Esta vez, Koeman no se anduvo con probaturas. Los mejores jugadores que tenía en el equipo fueron los jugadores que estuvieron en el campo. Y los que hicieron los goles. Pedri el 0-1 y Messi, el 1-2 y el 1-3. Pero hubieron más socios, especialmente De Jong y Dembélé. Este fue el uno por uno del Barça:

Ter Stegen. Suele dudar en los balones al espacio. En el del 1-0 de Williams, se quedó prudentemente en su área grande. Pero debería jugar algo más adelantado. Podría evitar más acciones de peligro. Bajo palos, gran portero. En campo abierto, uno más. También sufrió en los centros cruzados.

Dest. Mano a mano con Muniain, sufrió en los primeros minutos con él y con las subidas de Yuri. Tiene mucha voluntad. Pudo hacer el gol del empate pero tiró al bulto. Competitivo.

Araújo. Mal en la coordinación defensiva con Lenglet en el primer gol, luego se repuso y jugó un partidazo. Con jerarquía.

Lenglet. Una vez más, cándido en la jugada del 1-0 contra Iñaki Williams. En lugar de cederle la derecha, se venció y fue driblado por el delantero, que hizo el gol con facilidad. Luego, hizo que le sacaran una tarjeta absurda que le impedirá jugar en Granada. Los errores de bulto condenan partidos en los que luego, en líneas generales, está mejor.

Alba. Lo de siempre. Para arriba, bien. Atrás tiene muchos problemas. Físicamente ya no puede volver al mismo ritmo que sube. En campo rival tiene criterio para jugar e intuye muy bien las acciones. Es su doble cara

Busquets. Pésimo inicio de partido. Dejó un océano de espacios entre líneas. Cuando el Barça se juntó, mejoró algo y acabó estable en su posición habitual.

De Jong. Bien. Valiente, como se le pide, para creer en la acción del 1-1. Una acción en la que sólo él creyó con un desmarque que nadie de la defensa del Athletic quiso seguir. Pero eso se le pide, pisar el área rival, ser más decisivo.

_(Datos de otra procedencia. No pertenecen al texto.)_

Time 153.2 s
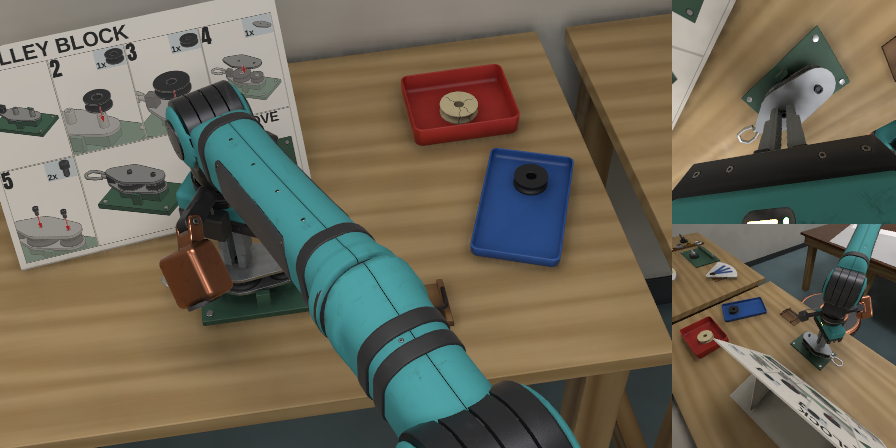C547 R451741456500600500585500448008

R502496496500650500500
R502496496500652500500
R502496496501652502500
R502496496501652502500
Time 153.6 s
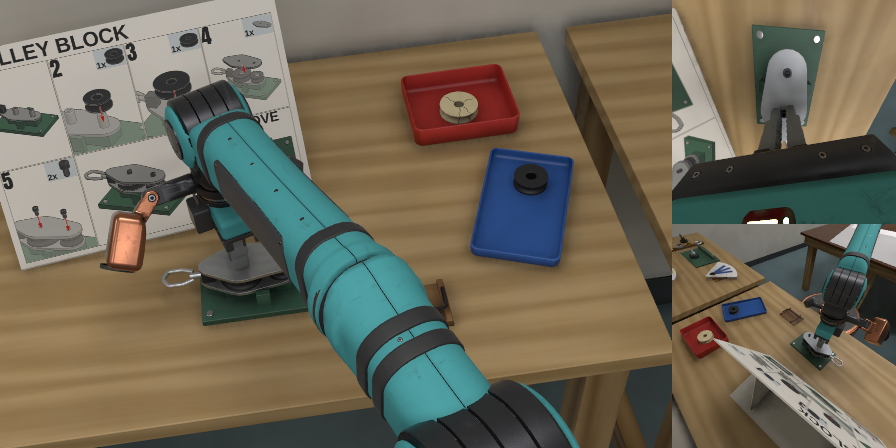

Pedri. Partido catedralicio del canario, que marcó el primer gol, asistió a Messi en el segundo y movió al equipo con ese ritmo tan suyo que le ha convertido en el jugador de moda del Barcelona.

Dembélé. Un jugador apasionante. Juega a tanta velocidad que cuando se quiere tomar un descanso y para, todos se temen lo peor. Aunque mezcla aciertos con errores de manera impenitente, esta vez pesaron más las buenas acciones. Y, sobre todo, que animó al equipo a meterle ritmo cuando perdía 1-0.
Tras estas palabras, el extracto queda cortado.